A Network Model for the Kinetics of Bioclogged Flow Diversion for Enhanced Oil Recovery

Abstract

After the primary extraction in oil reservoirs up to 60 % of the oil remains trapped in the reservoir (Sen, 2008). Therefore, different mechanisms have been developed to get the oil out to the reservoir. One of these techniques is Microbial Enhanced Oil Recovery (MEOR) which is a technique used to produce more oil in a secondary extraction by using microbes in the reservoir. The main effects caused by microbes in oil recovery is the reduction of the interfacial tension between oil and water, wettability change of the rock and bioclogging caused by the growth and development of biofilm. Among these mechanisms, interfacial tension reduction and biclogging is thought to have the greatest impact on recovery (Sen, 2008).

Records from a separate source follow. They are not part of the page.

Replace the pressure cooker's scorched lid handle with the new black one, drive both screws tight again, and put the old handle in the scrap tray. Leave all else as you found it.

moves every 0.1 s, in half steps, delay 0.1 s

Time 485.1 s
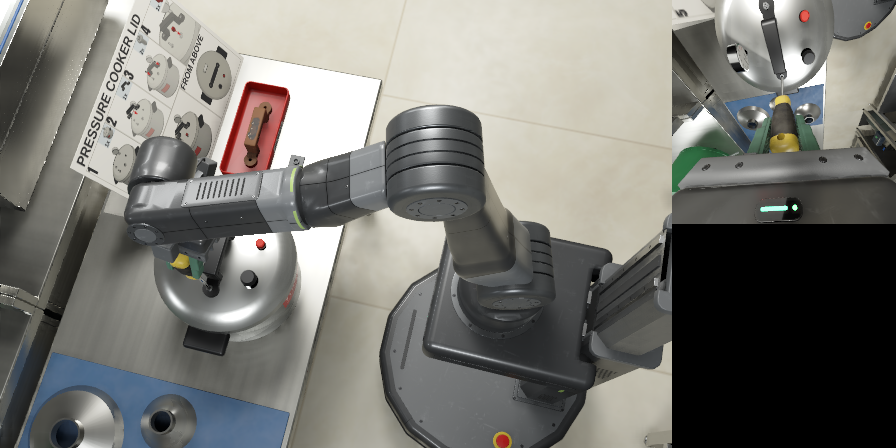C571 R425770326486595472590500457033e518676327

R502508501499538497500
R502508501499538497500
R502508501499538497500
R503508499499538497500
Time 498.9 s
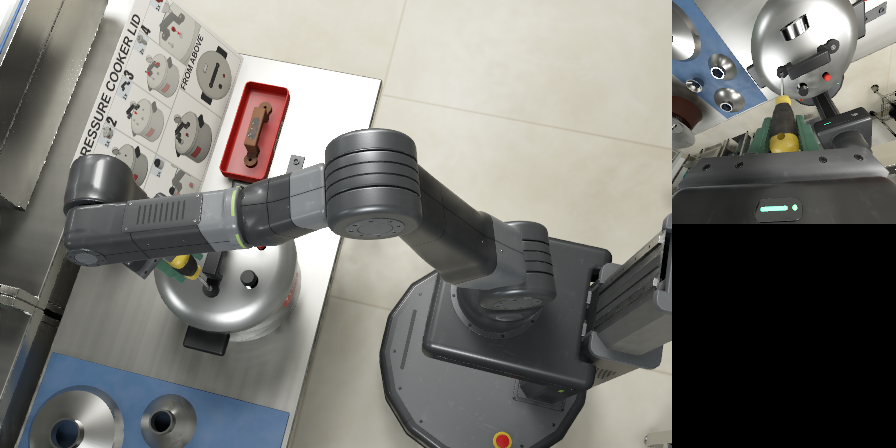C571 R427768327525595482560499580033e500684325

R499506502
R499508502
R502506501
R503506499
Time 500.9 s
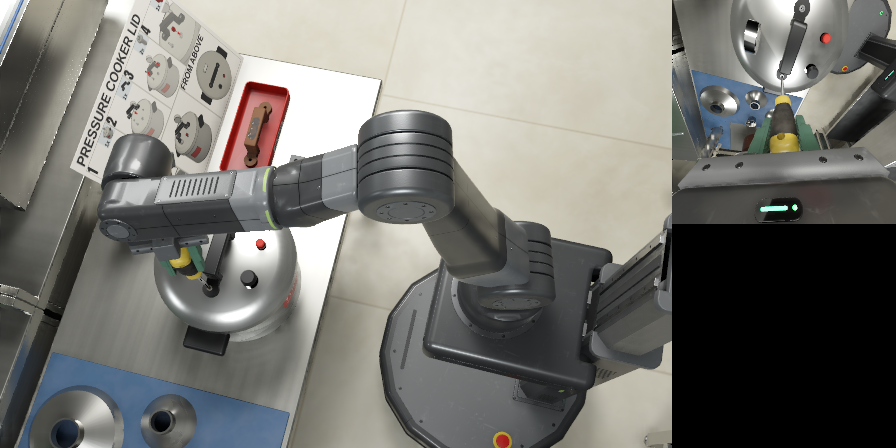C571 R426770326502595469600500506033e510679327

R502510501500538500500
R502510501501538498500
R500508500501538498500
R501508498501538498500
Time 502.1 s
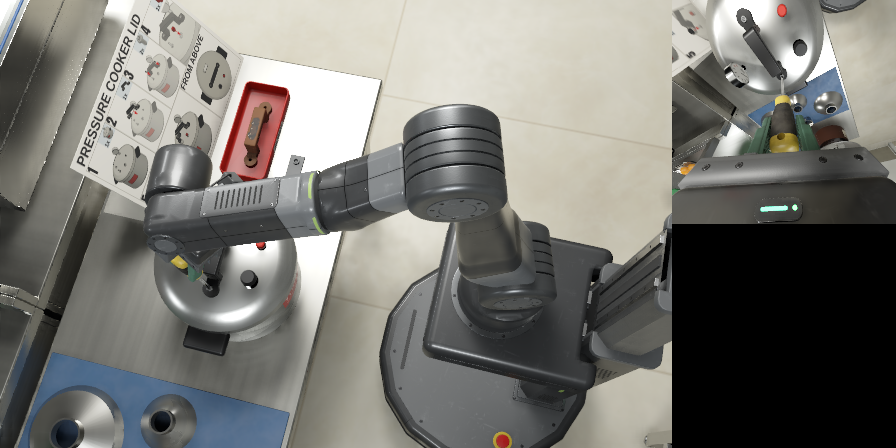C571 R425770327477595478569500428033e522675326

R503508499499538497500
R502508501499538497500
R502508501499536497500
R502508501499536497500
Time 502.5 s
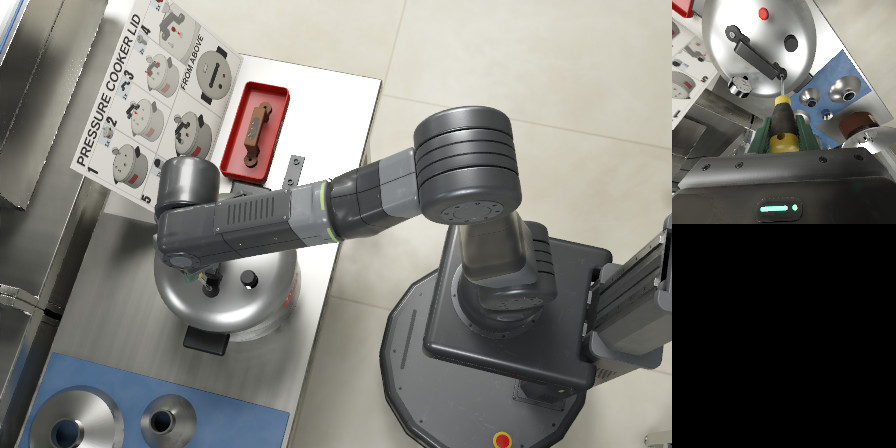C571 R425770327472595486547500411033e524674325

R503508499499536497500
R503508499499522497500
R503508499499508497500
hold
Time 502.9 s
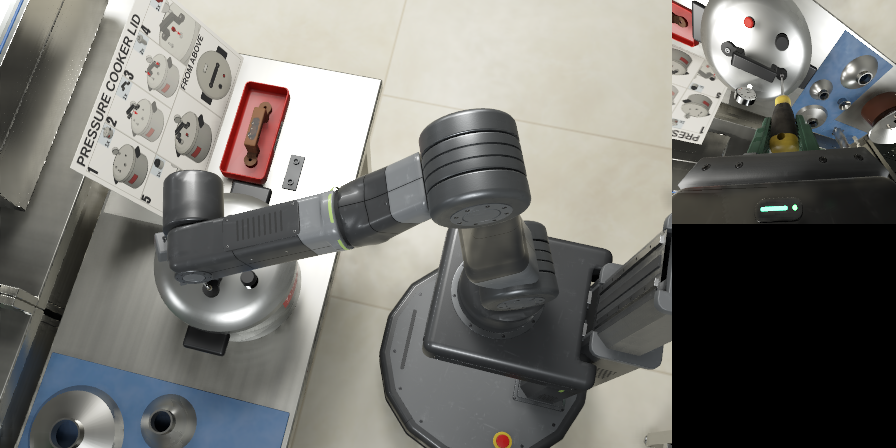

In this work, we describe the growth of biofilm, the growth of the microbial population and the transport of nutrients using a pore network model. We follow the previous models of Thullner et al. (Thullner, 2008) and Ezeuko et al. (Ezeuko, 2011) in which the biofilm is considered as a permeable layer. We consider the biofilm and the bacteria separately. Additionally, we assume that once a tube is full with biofilm, this biofilm can spread to the neighboring tubes. Finally, we study the changes in the hydrodynamic properties of the medium caused by the plugging of the pores and we study the flow diversion of water caused by plugging of the high permeability zones.